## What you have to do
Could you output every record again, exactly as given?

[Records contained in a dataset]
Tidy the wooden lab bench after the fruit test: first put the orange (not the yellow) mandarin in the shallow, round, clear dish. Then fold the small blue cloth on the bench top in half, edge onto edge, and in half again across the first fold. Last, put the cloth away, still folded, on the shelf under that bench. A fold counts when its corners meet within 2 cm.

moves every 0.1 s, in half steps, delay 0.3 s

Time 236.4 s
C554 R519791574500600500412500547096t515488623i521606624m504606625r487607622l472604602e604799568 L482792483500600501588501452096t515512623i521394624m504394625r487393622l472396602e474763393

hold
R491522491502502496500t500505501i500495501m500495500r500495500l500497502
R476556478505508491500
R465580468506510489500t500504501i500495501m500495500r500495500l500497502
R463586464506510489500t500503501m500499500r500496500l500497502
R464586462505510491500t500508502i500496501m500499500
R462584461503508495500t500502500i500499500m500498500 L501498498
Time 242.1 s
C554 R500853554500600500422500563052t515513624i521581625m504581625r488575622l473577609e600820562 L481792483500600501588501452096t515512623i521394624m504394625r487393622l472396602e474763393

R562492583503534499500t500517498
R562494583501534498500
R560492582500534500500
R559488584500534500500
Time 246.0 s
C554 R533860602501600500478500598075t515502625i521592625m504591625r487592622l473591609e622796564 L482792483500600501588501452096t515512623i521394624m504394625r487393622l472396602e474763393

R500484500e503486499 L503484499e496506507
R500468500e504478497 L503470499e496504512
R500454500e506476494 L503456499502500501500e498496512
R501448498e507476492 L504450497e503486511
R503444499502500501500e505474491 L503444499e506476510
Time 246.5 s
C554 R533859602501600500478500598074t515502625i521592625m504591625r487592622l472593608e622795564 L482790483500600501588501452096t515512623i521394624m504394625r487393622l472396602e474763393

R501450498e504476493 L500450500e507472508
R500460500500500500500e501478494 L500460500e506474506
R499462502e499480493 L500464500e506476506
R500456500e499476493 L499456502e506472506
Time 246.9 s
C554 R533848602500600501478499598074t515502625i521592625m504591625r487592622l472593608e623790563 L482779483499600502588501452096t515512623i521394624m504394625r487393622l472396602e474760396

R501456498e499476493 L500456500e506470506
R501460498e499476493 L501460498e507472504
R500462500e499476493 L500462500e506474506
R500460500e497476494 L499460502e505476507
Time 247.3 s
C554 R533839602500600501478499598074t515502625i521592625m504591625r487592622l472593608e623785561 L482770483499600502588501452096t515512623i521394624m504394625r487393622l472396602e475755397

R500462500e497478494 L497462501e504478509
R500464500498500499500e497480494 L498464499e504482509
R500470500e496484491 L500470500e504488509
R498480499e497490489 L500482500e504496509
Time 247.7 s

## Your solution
Tidy the wooden lab bench after the fruit test: first put the orange (not the yellow) mandarin in the shallow, round, clear dish. Then fold the small blue cloth on the bench top in half, edge onto edge, and in half again across the first fold. Last, put the cloth away, still folded, on the shelf under that bench. A fold counts when its corners meet within 2 cm.

moves every 0.1 s, in half steps, delay 0.3 s

Time 236.4 s
C554 R519791574500600500412500547096t515488623i521606624m504606625r487607622l472604602e604799568 L482792483500600501588501452096t515512623i521394624m504394625r487393622l472396602e474763393

hold
R491522491502502496500t500505501i500495501m500495500r500495500l500497502
R476556478505508491500
R465580468506510489500t500504501i500495501m500495500r500495500l500497502
R463586464506510489500t500503501m500499500r500496500l500497502
R464586462505510491500t500508502i500496501m500499500
R462584461503508495500t500502500i500499500m500498500 L501498498
Time 242.1 s
C554 R500853554500600500422500563052t515513624i521581625m504581625r488575622l473577609e600820562 L481792483500600501588501452096t515512623i521394624m504394625r487393622l472396602e474763393

R562492583503534499500t500517498
R562494583501534498500
R560492582500534500500
R559488584500534500500
Time 246.0 s
C554 R533860602501600500478500598075t515502625i521592625m504591625r487592622l473591609e622796564 L482792483500600501588501452096t515512623i521394624m504394625r487393622l472396602e474763393

R500484500e503486499 L503484499e496506507
R500468500e504478497 L503470499e496504512
R500454500e506476494 L503456499502500501500e498496512
R501448498e507476492 L504450497e503486511
R503444499502500501500e505474491 L503444499e506476510
Time 246.5 s
C554 R533859602501600500478500598074t515502625i521592625m504591625r487592622l472593608e622795564 L482790483500600501588501452096t515512623i521394624m504394625r487393622l472396602e474763393

R501450498e504476493 L500450500e507472508
R500460500500500500500e501478494 L500460500e506474506
R499462502e499480493 L500464500e506476506
R500456500e499476493 L499456502e506472506
Time 246.9 s
C554 R533848602500600501478499598074t515502625i521592625m504591625r487592622l472593608e623790563 L482779483499600502588501452096t515512623i521394624m504394625r487393622l472396602e474760396

R501456498e499476493 L500456500e506470506
R501460498e499476493 L501460498e507472504
R500462500e499476493 L500462500e506474506
R500460500e497476494 L499460502e505476507
Time 247.3 s
C554 R533839602500600501478499598074t515502625i521592625m504591625r487592622l472593608e623785561 L482770483499600502588501452096t515512623i521394624m504394625r487393622l472396602e475755397

R500462500e497478494 L497462501e504478509
R500464500498500499500e497480494 L498464499e504482509
R500470500e496484491 L500470500e504488509
R498480499e497490489 L500482500e504496509
Time 247.7 s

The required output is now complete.